Jacobstein sees the future for AI becoming much brighter, thanks to the confluence of factors such as
advances in neurosciences, the advent of large scale ontologies and the semantic web, as well as the
emerging development of nanotechnology and molecular manufacturing, and the exponential increases
in computing hardware speed and memory. There still remains a need, however, for a systematic
approach to the cultural and organizational problems involved in the co-evolution of machines and
humans. To this end, Jacobstein ends his session by listing a set of ten rules that he believes provide
fertile ground for a successful implementation of complex AI projects.
Patrick Lincoln
Next up to the microphone is Patrick Lincoln. He believes that the primary purpose of AI is to augment
intelligence. Although the value of the IT portion of products, services, and the entire economy
increases steadily, this has come with an increasing reliance on automated computing systems. At the
same time, there is a decreasing visibility of the critical properties of these systems by both users and
designers. Lincoln posits a new law: Moore's Wall, which accepts that human capabilities are growing
but not fast enough to control fully what we build. It will become beneficial, therefore, to provide
designers and users tools and methods to enable them to understand and improve the trustworthiness
of complex digital systems.
Lincoln proposes that we should enable rapid analysis and understanding of the critical properties of
complex systems, even when the complex systems under study involve tight interactions with human
components. More importantly, we should do this before we align our interests strongly with automated
systems. Although recent rapid advances in automated reasoning make this plausible, it still requires a
greater and more focused effort to make it reality.
Peter Norvig proposes the slogan 'AI in the middle', meaning that AI technology becomes a mediator
between authors and readers. History has so far produced exactly one system in which trillions of facts
are transmitted to billions of learners: the system of publishing the written word. No other system comes
within a factor of a million of this performance benchmark. This in spite of the fact that the written word is
notoriously imprecise and ambiguous.
In the early days of AI, most work was on creating a new system of transmission - a new representation
language, and/or a new axiomization of a domain. Well-structured data was manipulated by sound
means. Although it will remain expensive to create knowledge in any formal language, AI can leverage
the work of millions of authors by understanding, classifying, prioritizing, translating, summarizing and
presenting the written word in an intelligent just-in-time basis to billions of potential readers.

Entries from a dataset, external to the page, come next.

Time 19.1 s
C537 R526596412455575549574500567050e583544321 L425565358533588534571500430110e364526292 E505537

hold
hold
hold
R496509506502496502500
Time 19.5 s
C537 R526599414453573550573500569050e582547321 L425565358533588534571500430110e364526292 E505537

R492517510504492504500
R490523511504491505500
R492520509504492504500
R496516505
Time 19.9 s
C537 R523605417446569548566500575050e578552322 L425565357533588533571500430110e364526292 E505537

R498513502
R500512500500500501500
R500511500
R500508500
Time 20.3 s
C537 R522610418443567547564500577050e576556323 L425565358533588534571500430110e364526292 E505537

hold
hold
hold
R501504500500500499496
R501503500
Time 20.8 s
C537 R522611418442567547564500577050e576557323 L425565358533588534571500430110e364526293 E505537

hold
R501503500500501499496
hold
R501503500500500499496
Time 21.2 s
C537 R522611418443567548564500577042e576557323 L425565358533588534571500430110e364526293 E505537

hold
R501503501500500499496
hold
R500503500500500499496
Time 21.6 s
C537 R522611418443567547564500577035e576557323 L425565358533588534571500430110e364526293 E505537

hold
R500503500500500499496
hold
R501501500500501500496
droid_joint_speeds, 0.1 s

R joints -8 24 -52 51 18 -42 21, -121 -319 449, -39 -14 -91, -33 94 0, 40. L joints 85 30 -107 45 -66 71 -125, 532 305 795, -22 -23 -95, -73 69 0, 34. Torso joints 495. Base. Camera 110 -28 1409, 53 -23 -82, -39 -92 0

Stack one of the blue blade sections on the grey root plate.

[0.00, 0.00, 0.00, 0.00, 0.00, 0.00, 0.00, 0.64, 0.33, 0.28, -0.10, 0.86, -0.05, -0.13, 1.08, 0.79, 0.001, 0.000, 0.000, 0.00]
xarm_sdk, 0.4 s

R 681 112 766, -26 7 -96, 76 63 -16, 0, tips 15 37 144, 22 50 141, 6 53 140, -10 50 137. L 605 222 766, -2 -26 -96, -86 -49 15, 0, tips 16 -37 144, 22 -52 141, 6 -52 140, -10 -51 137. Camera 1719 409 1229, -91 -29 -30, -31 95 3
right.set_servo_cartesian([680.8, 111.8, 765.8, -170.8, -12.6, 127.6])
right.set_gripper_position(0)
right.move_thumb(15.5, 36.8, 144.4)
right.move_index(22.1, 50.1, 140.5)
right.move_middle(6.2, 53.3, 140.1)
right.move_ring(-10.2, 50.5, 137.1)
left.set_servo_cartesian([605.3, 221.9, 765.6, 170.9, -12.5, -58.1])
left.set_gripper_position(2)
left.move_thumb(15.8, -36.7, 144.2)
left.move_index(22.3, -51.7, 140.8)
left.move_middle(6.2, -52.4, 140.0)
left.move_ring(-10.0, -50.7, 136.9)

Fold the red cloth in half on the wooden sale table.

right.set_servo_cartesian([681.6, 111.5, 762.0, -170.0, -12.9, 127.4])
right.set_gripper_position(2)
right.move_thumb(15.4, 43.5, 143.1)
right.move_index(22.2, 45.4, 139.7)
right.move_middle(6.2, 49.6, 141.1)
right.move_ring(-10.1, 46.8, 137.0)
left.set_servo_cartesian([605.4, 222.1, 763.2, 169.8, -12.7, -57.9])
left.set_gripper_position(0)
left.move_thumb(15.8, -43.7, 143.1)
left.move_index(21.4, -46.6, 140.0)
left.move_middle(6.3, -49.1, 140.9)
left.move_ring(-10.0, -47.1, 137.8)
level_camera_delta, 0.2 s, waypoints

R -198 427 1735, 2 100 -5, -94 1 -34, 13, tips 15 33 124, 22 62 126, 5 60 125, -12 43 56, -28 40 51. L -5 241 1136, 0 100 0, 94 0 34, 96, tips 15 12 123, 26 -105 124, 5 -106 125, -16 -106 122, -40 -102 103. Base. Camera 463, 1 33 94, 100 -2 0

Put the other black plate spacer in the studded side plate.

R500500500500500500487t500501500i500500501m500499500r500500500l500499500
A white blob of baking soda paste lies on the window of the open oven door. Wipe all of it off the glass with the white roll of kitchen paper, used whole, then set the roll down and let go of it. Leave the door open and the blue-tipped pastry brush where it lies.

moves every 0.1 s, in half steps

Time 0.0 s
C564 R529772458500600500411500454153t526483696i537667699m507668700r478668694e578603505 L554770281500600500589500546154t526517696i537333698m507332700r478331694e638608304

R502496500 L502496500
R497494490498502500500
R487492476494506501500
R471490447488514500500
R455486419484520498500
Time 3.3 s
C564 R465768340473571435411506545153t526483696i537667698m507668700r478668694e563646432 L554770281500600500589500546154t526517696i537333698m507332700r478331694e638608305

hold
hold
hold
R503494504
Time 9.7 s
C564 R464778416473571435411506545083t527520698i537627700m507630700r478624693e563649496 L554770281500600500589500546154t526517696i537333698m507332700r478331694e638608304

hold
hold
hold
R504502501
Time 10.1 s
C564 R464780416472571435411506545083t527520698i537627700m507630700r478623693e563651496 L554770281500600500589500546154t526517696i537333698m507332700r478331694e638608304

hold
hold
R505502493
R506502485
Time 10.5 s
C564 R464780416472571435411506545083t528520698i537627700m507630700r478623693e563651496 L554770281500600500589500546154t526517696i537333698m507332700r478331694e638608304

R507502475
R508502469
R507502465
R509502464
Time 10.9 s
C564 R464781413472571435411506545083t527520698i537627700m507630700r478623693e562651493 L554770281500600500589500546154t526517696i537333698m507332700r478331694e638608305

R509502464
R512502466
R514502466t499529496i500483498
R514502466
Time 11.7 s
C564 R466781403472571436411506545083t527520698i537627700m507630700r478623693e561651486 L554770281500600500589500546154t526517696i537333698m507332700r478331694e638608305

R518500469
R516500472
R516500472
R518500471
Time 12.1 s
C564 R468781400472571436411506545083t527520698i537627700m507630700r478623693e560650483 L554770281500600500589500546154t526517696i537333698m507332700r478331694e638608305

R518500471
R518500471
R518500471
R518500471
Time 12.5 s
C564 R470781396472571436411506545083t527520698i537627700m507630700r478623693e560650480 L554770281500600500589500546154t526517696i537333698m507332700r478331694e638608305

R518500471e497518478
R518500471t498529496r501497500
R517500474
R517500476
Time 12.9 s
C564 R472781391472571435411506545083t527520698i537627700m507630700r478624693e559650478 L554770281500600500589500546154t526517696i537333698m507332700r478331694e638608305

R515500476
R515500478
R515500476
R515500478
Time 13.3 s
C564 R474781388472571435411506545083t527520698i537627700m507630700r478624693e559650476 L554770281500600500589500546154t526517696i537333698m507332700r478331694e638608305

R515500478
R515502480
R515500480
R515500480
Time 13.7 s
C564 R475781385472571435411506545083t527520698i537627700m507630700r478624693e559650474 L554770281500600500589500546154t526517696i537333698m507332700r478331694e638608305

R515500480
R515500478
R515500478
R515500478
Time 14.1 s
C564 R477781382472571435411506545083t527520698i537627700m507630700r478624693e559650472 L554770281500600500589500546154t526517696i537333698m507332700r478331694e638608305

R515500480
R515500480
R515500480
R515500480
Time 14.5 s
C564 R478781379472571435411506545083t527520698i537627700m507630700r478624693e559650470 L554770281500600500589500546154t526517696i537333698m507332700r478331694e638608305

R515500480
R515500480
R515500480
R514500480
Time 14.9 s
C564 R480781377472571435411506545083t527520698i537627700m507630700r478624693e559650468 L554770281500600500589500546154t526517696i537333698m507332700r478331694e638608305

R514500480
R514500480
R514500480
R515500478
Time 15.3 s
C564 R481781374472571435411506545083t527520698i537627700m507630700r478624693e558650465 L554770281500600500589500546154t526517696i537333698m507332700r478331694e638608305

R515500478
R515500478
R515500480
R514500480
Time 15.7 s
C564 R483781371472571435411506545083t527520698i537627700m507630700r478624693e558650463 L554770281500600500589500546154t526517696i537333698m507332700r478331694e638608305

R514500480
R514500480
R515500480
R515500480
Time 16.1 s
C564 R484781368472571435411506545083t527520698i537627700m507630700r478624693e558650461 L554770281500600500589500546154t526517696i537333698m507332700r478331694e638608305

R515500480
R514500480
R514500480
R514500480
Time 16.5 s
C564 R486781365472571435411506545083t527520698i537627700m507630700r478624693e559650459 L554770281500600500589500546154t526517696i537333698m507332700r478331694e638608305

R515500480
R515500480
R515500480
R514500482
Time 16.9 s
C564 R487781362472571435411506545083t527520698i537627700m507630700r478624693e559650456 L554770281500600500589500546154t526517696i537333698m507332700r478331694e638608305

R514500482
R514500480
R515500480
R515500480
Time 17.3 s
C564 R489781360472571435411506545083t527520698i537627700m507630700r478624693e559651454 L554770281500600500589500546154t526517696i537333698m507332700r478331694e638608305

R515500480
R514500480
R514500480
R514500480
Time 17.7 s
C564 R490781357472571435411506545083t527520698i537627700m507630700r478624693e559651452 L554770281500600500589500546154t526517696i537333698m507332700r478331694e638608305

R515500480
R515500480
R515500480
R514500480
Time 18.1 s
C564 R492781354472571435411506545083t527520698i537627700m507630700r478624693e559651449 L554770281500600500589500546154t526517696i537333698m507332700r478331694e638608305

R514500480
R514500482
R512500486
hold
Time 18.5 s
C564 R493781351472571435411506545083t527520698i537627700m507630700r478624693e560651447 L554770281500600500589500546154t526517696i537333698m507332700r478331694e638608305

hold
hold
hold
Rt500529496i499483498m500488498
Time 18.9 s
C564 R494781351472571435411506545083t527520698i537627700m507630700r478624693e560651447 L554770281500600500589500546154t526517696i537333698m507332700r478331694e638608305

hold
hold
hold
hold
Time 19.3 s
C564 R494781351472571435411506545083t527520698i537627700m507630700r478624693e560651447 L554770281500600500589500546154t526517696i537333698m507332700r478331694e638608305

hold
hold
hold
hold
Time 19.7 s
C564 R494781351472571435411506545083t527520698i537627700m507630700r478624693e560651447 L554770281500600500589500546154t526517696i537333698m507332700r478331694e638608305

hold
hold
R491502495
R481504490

Bruno Olshausen believes that, despite much effort in the engineering and mathematics community
over the past 40 years, there has been little progress emulating even the most elementary aspects of
intelligence. This lack of progress is especially striking, considering the fact that, in the past two
decades alone, we have seen a 1000-fold increase in computer power. The actual intelligence of
computers, on the other hand, has improved only moderately by comparison.
If we are to make progress in building truly intelligent systems, Olshausen says we need to turn our
efforts toward understanding how intelligence arises within the brain. Neuroscience has produced vast
amounts of data about the structure and function of neurons but what is missing is a theoretical
framework for linking these details to intelligence. Theoretical neuroscience seeks to bridge this gap by
constructing mathematical and computational models of the underlying neurobiological mechanisms
involved in perception, cognition, learning, and motor function.